Initially, we’d filter relevant tweets containing keywords like “earthquake” or “shaking.” Spark Streaming is perfect for this:

1
2
TwitterUtils.createStream(...)
            .filter(_.getText.contains("earthquake") || _.getText.contains("shaking"))

Next, we’d perform semantic analysis to identify tweets referencing a current earthquake. For example, “Earthquake!” or “Now it is shaking” would be positive matches, while “Attending an Earthquake Conference” or “The earthquake yesterday was scary” wouldn’t. The authors utilized a support vector machine (SVM). We’ll follow suit, but we could also explore a streaming version. An example using MLlib might look like this:

 1
 2
 3
 4
 5
 6
 7
 8
 9
10
11
12
13
14
15
16
17
18
19
20
21
22
23
24
25
26
// We would prepare some earthquake tweet data and load it in LIBSVM format.
val data = MLUtils.loadLibSVMFile(sc, "sample_earthquate_tweets.txt")
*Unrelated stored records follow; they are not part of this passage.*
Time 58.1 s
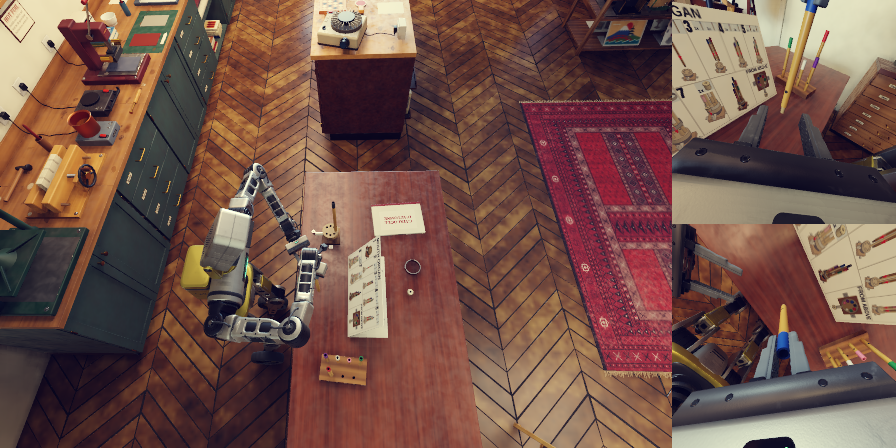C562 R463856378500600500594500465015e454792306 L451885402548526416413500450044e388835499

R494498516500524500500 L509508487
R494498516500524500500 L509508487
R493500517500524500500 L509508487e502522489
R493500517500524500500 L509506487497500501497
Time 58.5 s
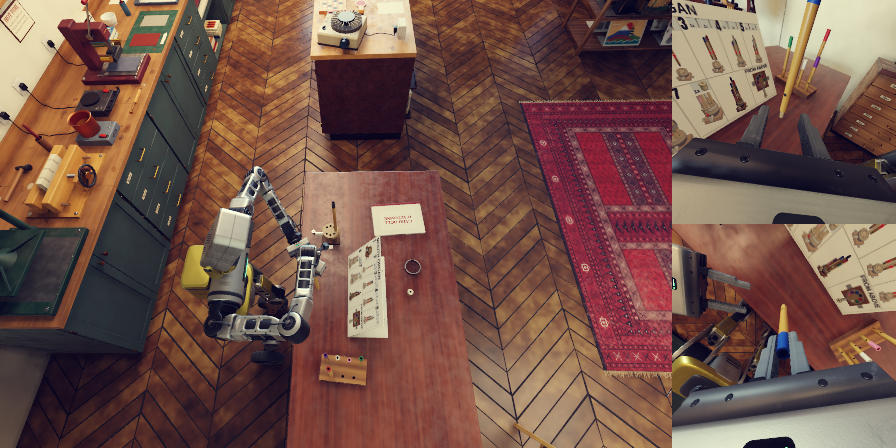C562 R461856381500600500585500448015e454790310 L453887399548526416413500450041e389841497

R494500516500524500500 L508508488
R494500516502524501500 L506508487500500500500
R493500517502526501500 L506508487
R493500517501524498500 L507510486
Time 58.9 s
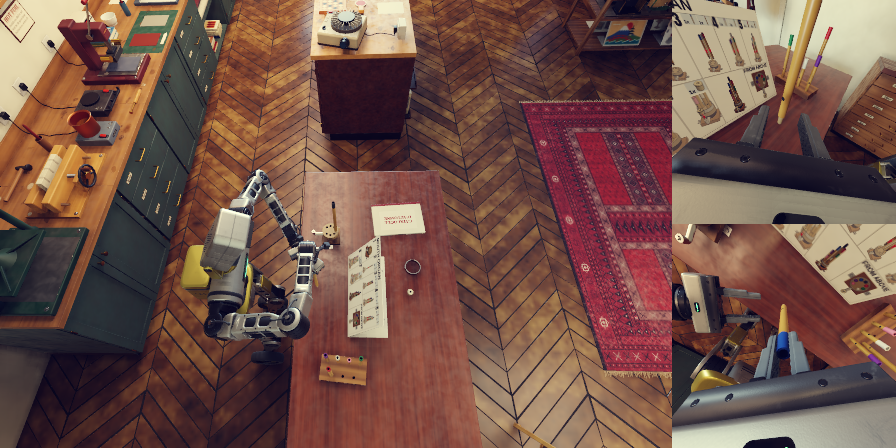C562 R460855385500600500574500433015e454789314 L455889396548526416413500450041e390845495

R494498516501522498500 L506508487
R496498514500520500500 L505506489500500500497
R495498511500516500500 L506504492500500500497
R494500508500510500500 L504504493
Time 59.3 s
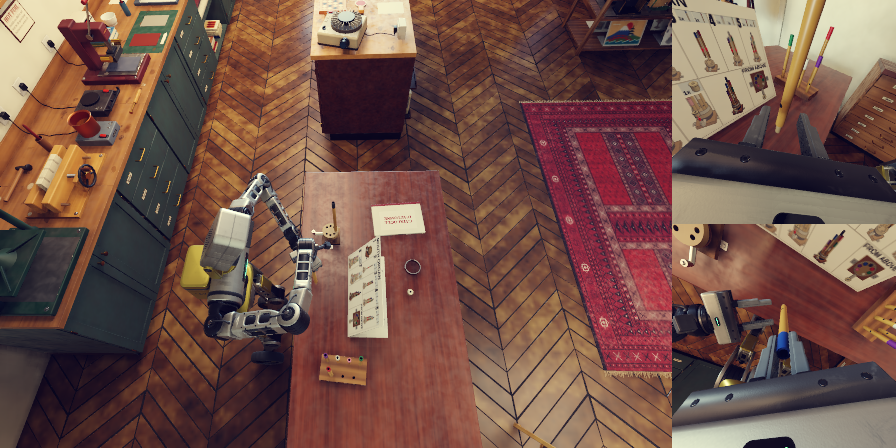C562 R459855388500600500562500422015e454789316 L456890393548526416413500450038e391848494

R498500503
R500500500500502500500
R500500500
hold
// Split data into training (60%) and test (40%).
val splits = data.randomSplit(Array(0.6, 0.4), seed = 11L)
val training = splits(0).cache()
val test = splits(1)

// Run training algorithm to build the model
val numIterations = 100
val model = SVMWithSGD.train(training, numIterations)
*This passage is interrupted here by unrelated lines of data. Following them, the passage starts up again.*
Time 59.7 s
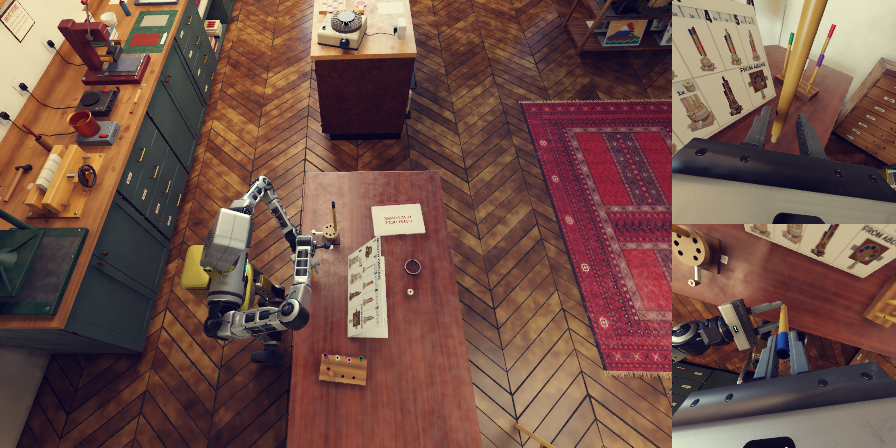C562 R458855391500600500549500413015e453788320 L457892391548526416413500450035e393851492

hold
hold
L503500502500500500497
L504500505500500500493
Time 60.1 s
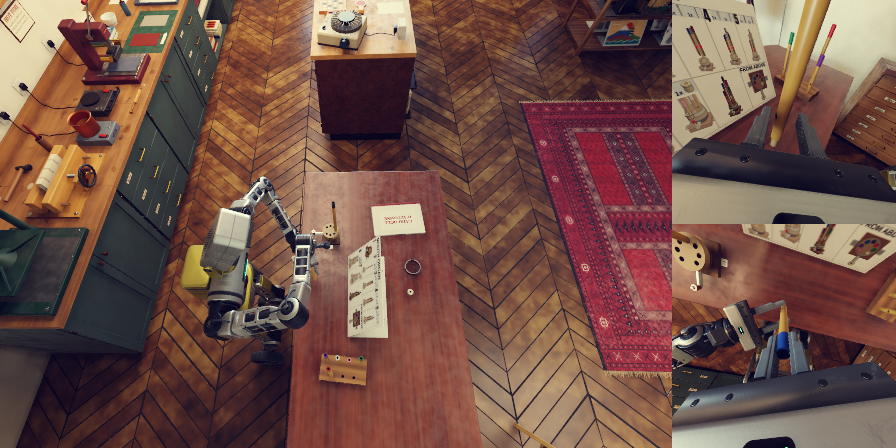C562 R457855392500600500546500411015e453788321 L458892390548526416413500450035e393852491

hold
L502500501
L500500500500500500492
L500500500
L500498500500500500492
// Clear the default threshold.
model.clearThreshold()

// Compute raw scores on the test set. 
val scoreAndLabels = test.map { point =>
  val score = model.predict(point.features)
  (score, point.label)
}

// Get evaluation metrics.
val metrics = new BinaryClassificationMetrics(scoreAndLabels)
val auROC = metrics.areaUnderROC()

println("Area under ROC = " + auROC)

Satisfied with the model’s prediction accuracy, we could proceed to the next stage: reacting to detected earthquakes. Detection would involve identifying a specific density of positive tweets within a defined time window, as described in the article. Tweets with location services would also provide earthquake locations. With this data, we could use SparkSQL to query a Hive table (containing users subscribed to earthquake notifications) to retrieve their email addresses and send personalized warnings:

1
2
3
4
5
// sc is an existing SparkContext.
val sqlContext = new org.apache.spark.sql.hive.HiveContext(sc)
// sendEmail is a custom function
sqlContext.sql("FROM earthquake_warning_users SELECT firstName, lastName, city, email")
          .collect().foreach(sendEmail)

Other Use Cases for Apache Spark

Spark’s potential extends far beyond earthquake detection.

Here’s a glimpse into other use cases demanding Spark’s prowess in handling Big Data’s velocity, variety, and volume:

In gaming, processing and deciphering patterns from the deluge of real-time in-game events, and reacting instantly, presents lucrative opportunities. This could enhance player retention, targeted advertising, and automatic complexity adjustments.

In e-commerce, real-time transaction data could feed a streaming clustering algorithm like k-means or collaborative filtering like ALS. Combining these results with unstructured data (customer comments, product reviews) could refine recommendations to reflect emerging trends.

In finance or security, Spark could power fraud/intrusion detection systems or risk-based authentication. Analyzing vast archived logs, merging them with data on breaches and compromised accounts (see https://haveibeenpwned.com/), and incorporating connection/request details like IP geolocation or time, would deliver superior results.

Conclusion

In essence, Spark simplifies the demanding task of processing large volumes of real-time or archived data, structured or unstructured. Its seamless integration of complex capabilities like machine learning and graph algorithms makes Big Data processing accessible. Explore Spark!